Davos:
Leading world bankers at the World Economic Forum in Davos, Switzerland, are on the defensive amid demands to regulate their industry more closely following a financial crisis that has battered large chunks of the global economy.
Bankers have been widely blamed for the financial crisis that has dramatically reduced the living standards of many in the developed world, whether they're in work or not. A United Nations body said Tuesday that the number of unemployed around the world will rise to a record 202 million this year with many countries, particularly in Europe, struggling to post any growth at all.
"We're doing the right thing," Jamie Dimon, chairman and CEO of JP Morgan Chase & Co., said Wednesday.
And in defiant note, he insisted that "there will be a financial services sector" whether critics like it or not.

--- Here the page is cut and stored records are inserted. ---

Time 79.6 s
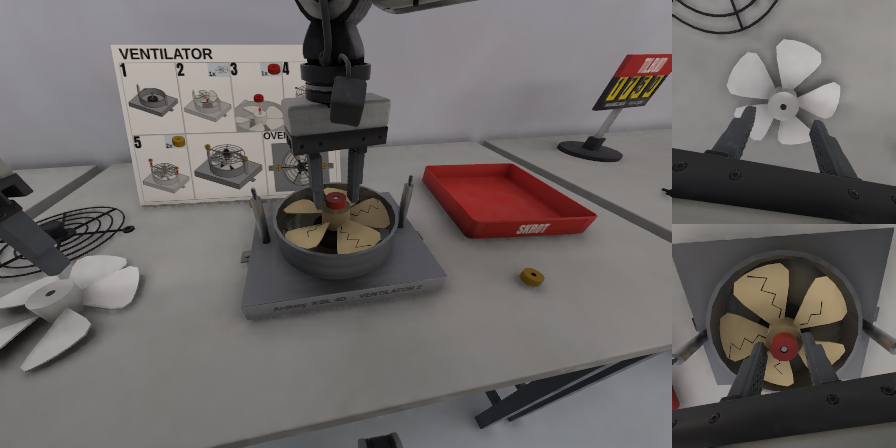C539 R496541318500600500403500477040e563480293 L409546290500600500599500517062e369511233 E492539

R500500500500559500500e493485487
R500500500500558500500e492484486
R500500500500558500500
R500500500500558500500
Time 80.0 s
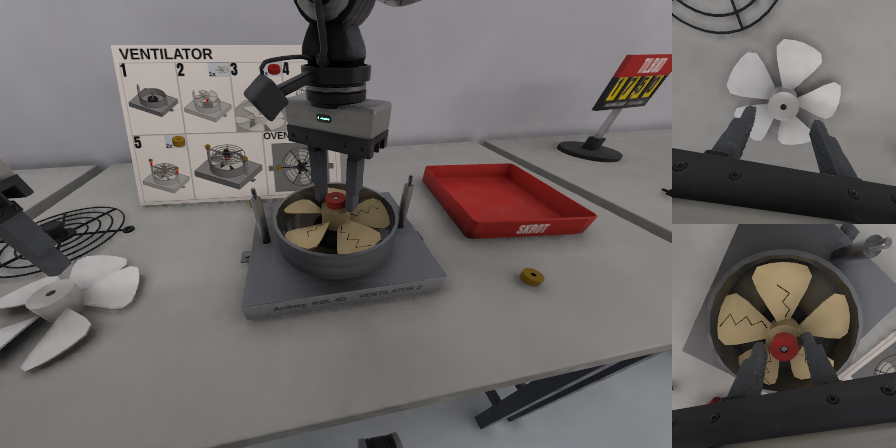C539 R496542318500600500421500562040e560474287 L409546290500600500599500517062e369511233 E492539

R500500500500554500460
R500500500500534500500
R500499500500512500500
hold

Mr Dimon, who last week took a 50 per cent cut in his pay packet following a multibillion dollar trading loss in London, insisted that the world needs banks so that people can get on with their everyday lives of buying a house and growing their businesses. Without banks, Mr Dimon said, governments couldn't function.
Banks have spent much of the past few years in a bunker, getting on with shoring up their tarnished finances - and that's spelled difficulties for many in need to get their hands on money they need. One solution being espoused around the world is to siphon off risky trading activities from traditional banking.
Axel Weber, a former central banker and current chairman of Swiss-based bank UBS, acknowledged the "excesses" of the past but said it was pointless to debate breaking up banks.
"Where does the financial sector start or stop?" he asked. "It's so intricately linked that we shouldn't throw out the baby with the bathwater .... We all provide valuable social functions."
Both spoke in Davos at the annual gathering of more than 2,500 corporate and political leaders. The forum, like the world's bankers, has been accused of clinging to a capitalist model that has been largely blamed for the wave of financial meltdowns over the past few years and their ensuing recessions.
At the event in the snow-coated Alpine resort, business elites gather in luxury hotels and costly parties to make deals and debate the world's problems. Critics say they don't solve enough of them.
Among those questioning the bankers' assertion that the financial sector is doing fine and doing its job was Min Zhu, deputy managing director of the International Monetary Fund.
"The financial sector is too big," he said. "The products are too complicated. Transparency is not there."
Andrei Kostin, chairman of Russia's VTB Bank argued it was governments who ran up excess debts - and not banks - and were largely to blame for recent economic troubles.
"We should have better regulations but not necessarily more," he said.